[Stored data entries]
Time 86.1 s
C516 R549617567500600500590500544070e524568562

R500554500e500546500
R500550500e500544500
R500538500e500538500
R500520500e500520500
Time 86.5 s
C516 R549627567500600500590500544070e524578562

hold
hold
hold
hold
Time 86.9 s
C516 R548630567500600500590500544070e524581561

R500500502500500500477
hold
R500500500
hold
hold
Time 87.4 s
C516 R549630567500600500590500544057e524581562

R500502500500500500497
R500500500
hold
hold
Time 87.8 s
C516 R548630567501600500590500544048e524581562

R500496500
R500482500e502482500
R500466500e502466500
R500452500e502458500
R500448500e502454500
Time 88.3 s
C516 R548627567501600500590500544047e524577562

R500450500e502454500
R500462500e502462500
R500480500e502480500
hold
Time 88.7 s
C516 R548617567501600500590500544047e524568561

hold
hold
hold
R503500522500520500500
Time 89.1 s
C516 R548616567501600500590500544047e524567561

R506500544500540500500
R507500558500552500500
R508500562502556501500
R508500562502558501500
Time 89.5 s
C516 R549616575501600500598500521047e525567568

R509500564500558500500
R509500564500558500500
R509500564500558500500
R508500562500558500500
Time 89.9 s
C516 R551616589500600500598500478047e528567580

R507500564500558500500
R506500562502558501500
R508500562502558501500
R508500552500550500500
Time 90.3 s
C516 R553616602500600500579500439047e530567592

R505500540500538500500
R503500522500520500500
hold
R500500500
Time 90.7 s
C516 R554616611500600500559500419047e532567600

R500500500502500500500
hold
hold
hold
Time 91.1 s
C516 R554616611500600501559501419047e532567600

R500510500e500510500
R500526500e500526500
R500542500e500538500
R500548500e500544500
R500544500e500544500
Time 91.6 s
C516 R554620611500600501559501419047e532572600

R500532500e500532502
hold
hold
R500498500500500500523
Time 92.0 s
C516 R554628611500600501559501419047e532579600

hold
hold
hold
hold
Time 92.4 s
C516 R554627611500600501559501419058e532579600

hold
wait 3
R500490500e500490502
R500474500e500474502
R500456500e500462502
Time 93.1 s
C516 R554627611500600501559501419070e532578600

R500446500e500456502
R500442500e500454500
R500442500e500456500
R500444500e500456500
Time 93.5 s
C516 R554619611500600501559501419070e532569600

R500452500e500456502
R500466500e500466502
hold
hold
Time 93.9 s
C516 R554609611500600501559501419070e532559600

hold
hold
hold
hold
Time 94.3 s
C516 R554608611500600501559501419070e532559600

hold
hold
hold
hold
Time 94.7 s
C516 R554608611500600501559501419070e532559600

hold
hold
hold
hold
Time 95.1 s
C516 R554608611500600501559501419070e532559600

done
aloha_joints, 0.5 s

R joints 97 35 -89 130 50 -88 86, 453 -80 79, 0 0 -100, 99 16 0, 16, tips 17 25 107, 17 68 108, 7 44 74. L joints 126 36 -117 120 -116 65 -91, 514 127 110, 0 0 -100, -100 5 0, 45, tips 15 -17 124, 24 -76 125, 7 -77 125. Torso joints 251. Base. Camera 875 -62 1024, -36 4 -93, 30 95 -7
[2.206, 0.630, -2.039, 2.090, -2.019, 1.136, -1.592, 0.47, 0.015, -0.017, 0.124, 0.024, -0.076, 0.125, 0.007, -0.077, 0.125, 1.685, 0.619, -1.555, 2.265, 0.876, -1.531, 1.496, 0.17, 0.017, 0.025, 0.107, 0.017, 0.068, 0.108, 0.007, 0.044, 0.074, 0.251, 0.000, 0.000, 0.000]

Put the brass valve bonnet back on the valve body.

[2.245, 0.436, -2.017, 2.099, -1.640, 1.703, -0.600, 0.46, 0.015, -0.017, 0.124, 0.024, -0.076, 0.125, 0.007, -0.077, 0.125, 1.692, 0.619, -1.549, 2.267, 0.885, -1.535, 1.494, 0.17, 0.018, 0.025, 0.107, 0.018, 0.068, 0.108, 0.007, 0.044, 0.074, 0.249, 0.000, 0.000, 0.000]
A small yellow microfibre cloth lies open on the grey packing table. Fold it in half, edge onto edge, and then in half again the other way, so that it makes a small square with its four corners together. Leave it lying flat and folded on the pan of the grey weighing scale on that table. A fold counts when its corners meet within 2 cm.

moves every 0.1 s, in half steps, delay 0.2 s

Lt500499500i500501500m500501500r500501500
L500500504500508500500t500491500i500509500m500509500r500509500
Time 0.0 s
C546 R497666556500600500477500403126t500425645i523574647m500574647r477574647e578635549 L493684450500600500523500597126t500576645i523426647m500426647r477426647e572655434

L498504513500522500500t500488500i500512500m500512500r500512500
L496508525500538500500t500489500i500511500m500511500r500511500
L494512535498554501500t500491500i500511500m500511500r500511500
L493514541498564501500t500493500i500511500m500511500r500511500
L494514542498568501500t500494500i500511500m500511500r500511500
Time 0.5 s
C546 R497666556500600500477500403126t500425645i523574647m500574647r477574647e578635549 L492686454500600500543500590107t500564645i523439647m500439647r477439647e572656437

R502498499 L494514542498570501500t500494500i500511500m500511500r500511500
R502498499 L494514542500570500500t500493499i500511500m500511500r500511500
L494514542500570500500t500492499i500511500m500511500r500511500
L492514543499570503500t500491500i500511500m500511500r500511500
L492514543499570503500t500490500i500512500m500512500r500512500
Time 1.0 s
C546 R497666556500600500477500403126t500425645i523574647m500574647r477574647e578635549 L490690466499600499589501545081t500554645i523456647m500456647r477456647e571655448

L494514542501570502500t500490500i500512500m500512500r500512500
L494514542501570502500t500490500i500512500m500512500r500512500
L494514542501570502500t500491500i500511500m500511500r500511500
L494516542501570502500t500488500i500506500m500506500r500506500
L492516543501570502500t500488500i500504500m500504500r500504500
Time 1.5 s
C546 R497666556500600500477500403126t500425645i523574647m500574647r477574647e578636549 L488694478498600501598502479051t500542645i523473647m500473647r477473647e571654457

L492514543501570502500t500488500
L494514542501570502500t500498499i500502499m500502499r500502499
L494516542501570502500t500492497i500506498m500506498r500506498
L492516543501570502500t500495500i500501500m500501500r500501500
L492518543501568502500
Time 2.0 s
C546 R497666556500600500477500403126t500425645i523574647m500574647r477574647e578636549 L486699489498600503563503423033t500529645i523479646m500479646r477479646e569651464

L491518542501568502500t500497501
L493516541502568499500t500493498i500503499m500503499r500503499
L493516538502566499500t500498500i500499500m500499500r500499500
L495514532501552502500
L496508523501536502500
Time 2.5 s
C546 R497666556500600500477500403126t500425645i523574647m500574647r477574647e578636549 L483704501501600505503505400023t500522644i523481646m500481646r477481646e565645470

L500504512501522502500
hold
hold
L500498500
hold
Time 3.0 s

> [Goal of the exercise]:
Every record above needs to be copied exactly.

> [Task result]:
Time 86.1 s
C516 R549617567500600500590500544070e524568562

R500554500e500546500
R500550500e500544500
R500538500e500538500
R500520500e500520500
Time 86.5 s
C516 R549627567500600500590500544070e524578562

hold
hold
hold
hold
Time 86.9 s
C516 R548630567500600500590500544070e524581561

R500500502500500500477
hold
R500500500
hold
hold
Time 87.4 s
C516 R549630567500600500590500544057e524581562

R500502500500500500497
R500500500
hold
hold
Time 87.8 s
C516 R548630567501600500590500544048e524581562

R500496500
R500482500e502482500
R500466500e502466500
R500452500e502458500
R500448500e502454500
Time 88.3 s
C516 R548627567501600500590500544047e524577562

R500450500e502454500
R500462500e502462500
R500480500e502480500
hold
Time 88.7 s
C516 R548617567501600500590500544047e524568561

hold
hold
hold
R503500522500520500500
Time 89.1 s
C516 R548616567501600500590500544047e524567561

R506500544500540500500
R507500558500552500500
R508500562502556501500
R508500562502558501500
Time 89.5 s
C516 R549616575501600500598500521047e525567568

R509500564500558500500
R509500564500558500500
R509500564500558500500
R508500562500558500500
Time 89.9 s
C516 R551616589500600500598500478047e528567580

R507500564500558500500
R506500562502558501500
R508500562502558501500
R508500552500550500500
Time 90.3 s
C516 R553616602500600500579500439047e530567592

R505500540500538500500
R503500522500520500500
hold
R500500500
Time 90.7 s
C516 R554616611500600500559500419047e532567600

R500500500502500500500
hold
hold
hold
Time 91.1 s
C516 R554616611500600501559501419047e532567600

R500510500e500510500
R500526500e500526500
R500542500e500538500
R500548500e500544500
R500544500e500544500
Time 91.6 s
C516 R554620611500600501559501419047e532572600

R500532500e500532502
hold
hold
R500498500500500500523
Time 92.0 s
C516 R554628611500600501559501419047e532579600

hold
hold
hold
hold
Time 92.4 s
C516 R554627611500600501559501419058e532579600

hold
wait 3
R500490500e500490502
R500474500e500474502
R500456500e500462502
Time 93.1 s
C516 R554627611500600501559501419070e532578600

R500446500e500456502
R500442500e500454500
R500442500e500456500
R500444500e500456500
Time 93.5 s
C516 R554619611500600501559501419070e532569600

R500452500e500456502
R500466500e500466502
hold
hold
Time 93.9 s
C516 R554609611500600501559501419070e532559600

hold
hold
hold
hold
Time 94.3 s
C516 R554608611500600501559501419070e532559600

hold
hold
hold
hold
Time 94.7 s
C516 R554608611500600501559501419070e532559600

hold
hold
hold
hold
Time 95.1 s
C516 R554608611500600501559501419070e532559600

done
aloha_joints, 0.5 s

R joints 97 35 -89 130 50 -88 86, 453 -80 79, 0 0 -100, 99 16 0, 16, tips 17 25 107, 17 68 108, 7 44 74. L joints 126 36 -117 120 -116 65 -91, 514 127 110, 0 0 -100, -100 5 0, 45, tips 15 -17 124, 24 -76 125, 7 -77 125. Torso joints 251. Base. Camera 875 -62 1024, -36 4 -93, 30 95 -7
[2.206, 0.630, -2.039, 2.090, -2.019, 1.136, -1.592, 0.47, 0.015, -0.017, 0.124, 0.024, -0.076, 0.125, 0.007, -0.077, 0.125, 1.685, 0.619, -1.555, 2.265, 0.876, -1.531, 1.496, 0.17, 0.017, 0.025, 0.107, 0.017, 0.068, 0.108, 0.007, 0.044, 0.074, 0.251, 0.000, 0.000, 0.000]

Put the brass valve bonnet back on the valve body.

[2.245, 0.436, -2.017, 2.099, -1.640, 1.703, -0.600, 0.46, 0.015, -0.017, 0.124, 0.024, -0.076, 0.125, 0.007, -0.077, 0.125, 1.692, 0.619, -1.549, 2.267, 0.885, -1.535, 1.494, 0.17, 0.018, 0.025, 0.107, 0.018, 0.068, 0.108, 0.007, 0.044, 0.074, 0.249, 0.000, 0.000, 0.000]
A small yellow microfibre cloth lies open on the grey packing table. Fold it in half, edge onto edge, and then in half again the other way, so that it makes a small square with its four corners together. Leave it lying flat and folded on the pan of the grey weighing scale on that table. A fold counts when its corners meet within 2 cm.

moves every 0.1 s, in half steps, delay 0.2 s

Lt500499500i500501500m500501500r500501500
L500500504500508500500t500491500i500509500m500509500r500509500
Time 0.0 s
C546 R497666556500600500477500403126t500425645i523574647m500574647r477574647e578635549 L493684450500600500523500597126t500576645i523426647m500426647r477426647e572655434

L498504513500522500500t500488500i500512500m500512500r500512500
L496508525500538500500t500489500i500511500m500511500r500511500
L494512535498554501500t500491500i500511500m500511500r500511500
L493514541498564501500t500493500i500511500m500511500r500511500
L494514542498568501500t500494500i500511500m500511500r500511500
Time 0.5 s
C546 R497666556500600500477500403126t500425645i523574647m500574647r477574647e578635549 L492686454500600500543500590107t500564645i523439647m500439647r477439647e572656437

R502498499 L494514542498570501500t500494500i500511500m500511500r500511500
R502498499 L494514542500570500500t500493499i500511500m500511500r500511500
L494514542500570500500t500492499i500511500m500511500r500511500
L492514543499570503500t500491500i500511500m500511500r500511500
L492514543499570503500t500490500i500512500m500512500r500512500
Time 1.0 s
C546 R497666556500600500477500403126t500425645i523574647m500574647r477574647e578635549 L490690466499600499589501545081t500554645i523456647m500456647r477456647e571655448

L494514542501570502500t500490500i500512500m500512500r500512500
L494514542501570502500t500490500i500512500m500512500r500512500
L494514542501570502500t500491500i500511500m500511500r500511500
L494516542501570502500t500488500i500506500m500506500r500506500
L492516543501570502500t500488500i500504500m500504500r500504500
Time 1.5 s
C546 R497666556500600500477500403126t500425645i523574647m500574647r477574647e578636549 L488694478498600501598502479051t500542645i523473647m500473647r477473647e571654457

L492514543501570502500t500488500
L494514542501570502500t500498499i500502499m500502499r500502499
L494516542501570502500t500492497i500506498m500506498r500506498
L492516543501570502500t500495500i500501500m500501500r500501500
L492518543501568502500
Time 2.0 s
C546 R497666556500600500477500403126t500425645i523574647m500574647r477574647e578636549 L486699489498600503563503423033t500529645i523479646m500479646r477479646e569651464

L491518542501568502500t500497501
L493516541502568499500t500493498i500503499m500503499r500503499
L493516538502566499500t500498500i500499500m500499500r500499500
L495514532501552502500
L496508523501536502500
Time 2.5 s
C546 R497666556500600500477500403126t500425645i523574647m500574647r477574647e578636549 L483704501501600505503505400023t500522644i523481646m500481646r477481646e565645470

L500504512501522502500
hold
hold
L500498500
hold
Time 3.0 s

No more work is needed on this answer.